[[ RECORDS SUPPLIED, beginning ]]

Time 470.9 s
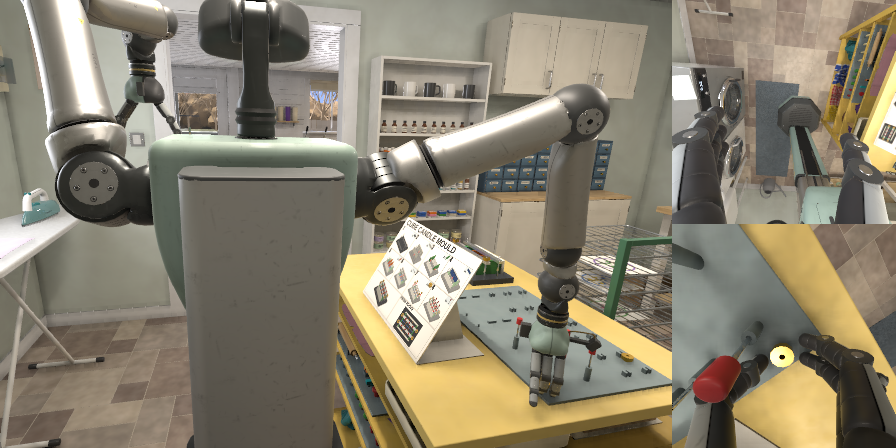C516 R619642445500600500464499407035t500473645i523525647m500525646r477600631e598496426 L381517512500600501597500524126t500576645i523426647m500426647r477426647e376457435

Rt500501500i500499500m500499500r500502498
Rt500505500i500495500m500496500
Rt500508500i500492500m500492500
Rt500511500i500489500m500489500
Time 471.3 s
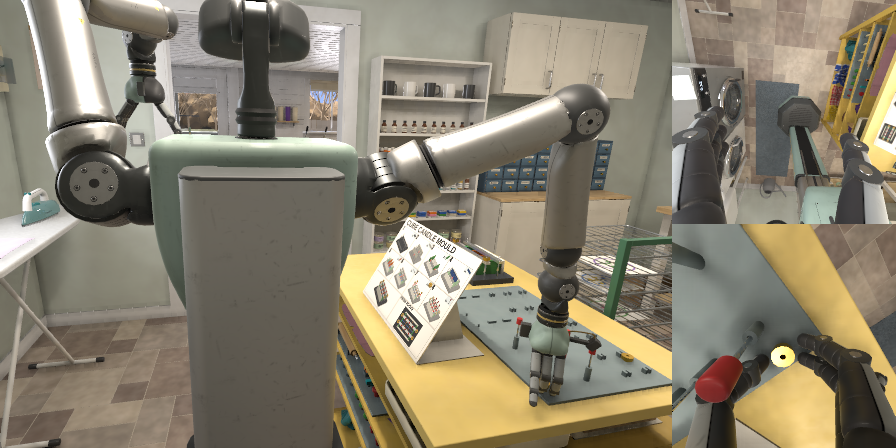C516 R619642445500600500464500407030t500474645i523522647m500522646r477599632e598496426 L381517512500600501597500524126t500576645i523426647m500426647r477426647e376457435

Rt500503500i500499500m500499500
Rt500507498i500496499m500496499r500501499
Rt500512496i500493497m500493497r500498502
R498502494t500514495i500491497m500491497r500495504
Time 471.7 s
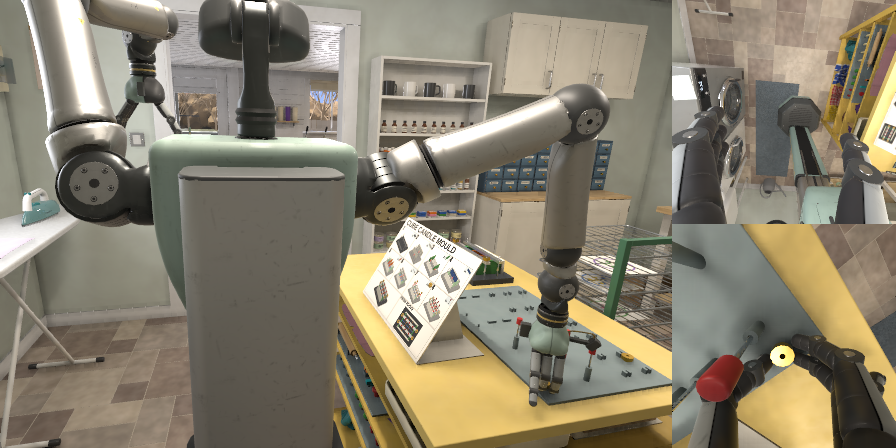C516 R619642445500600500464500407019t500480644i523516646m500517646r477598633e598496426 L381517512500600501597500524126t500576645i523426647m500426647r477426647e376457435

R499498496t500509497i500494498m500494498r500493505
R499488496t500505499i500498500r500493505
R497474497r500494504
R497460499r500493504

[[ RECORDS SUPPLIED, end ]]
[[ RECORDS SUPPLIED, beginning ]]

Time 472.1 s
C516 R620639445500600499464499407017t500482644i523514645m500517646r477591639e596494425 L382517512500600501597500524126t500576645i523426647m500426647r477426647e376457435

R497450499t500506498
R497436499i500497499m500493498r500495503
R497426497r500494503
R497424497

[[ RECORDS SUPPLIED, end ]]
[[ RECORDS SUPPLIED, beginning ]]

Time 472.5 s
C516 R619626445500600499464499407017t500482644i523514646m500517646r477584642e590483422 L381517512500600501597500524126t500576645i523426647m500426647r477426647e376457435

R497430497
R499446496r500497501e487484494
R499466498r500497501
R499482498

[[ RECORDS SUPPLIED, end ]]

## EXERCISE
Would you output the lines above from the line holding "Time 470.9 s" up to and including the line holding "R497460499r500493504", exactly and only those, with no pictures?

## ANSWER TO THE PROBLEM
Time 470.9 s
C516 R619642445500600500464499407035t500473645i523525647m500525646r477600631e598496426 L381517512500600501597500524126t500576645i523426647m500426647r477426647e376457435

Rt500501500i500499500m500499500r500502498
Rt500505500i500495500m500496500
Rt500508500i500492500m500492500
Rt500511500i500489500m500489500
Time 471.3 s
C516 R619642445500600500464500407030t500474645i523522647m500522646r477599632e598496426 L381517512500600501597500524126t500576645i523426647m500426647r477426647e376457435

Rt500503500i500499500m500499500
Rt500507498i500496499m500496499r500501499
Rt500512496i500493497m500493497r500498502
R498502494t500514495i500491497m500491497r500495504
Time 471.7 s
C516 R619642445500600500464500407019t500480644i523516646m500517646r477598633e598496426 L381517512500600501597500524126t500576645i523426647m500426647r477426647e376457435

R499498496t500509497i500494498m500494498r500493505
R499488496t500505499i500498500r500493505
R497474497r500494504
R497460499r500493504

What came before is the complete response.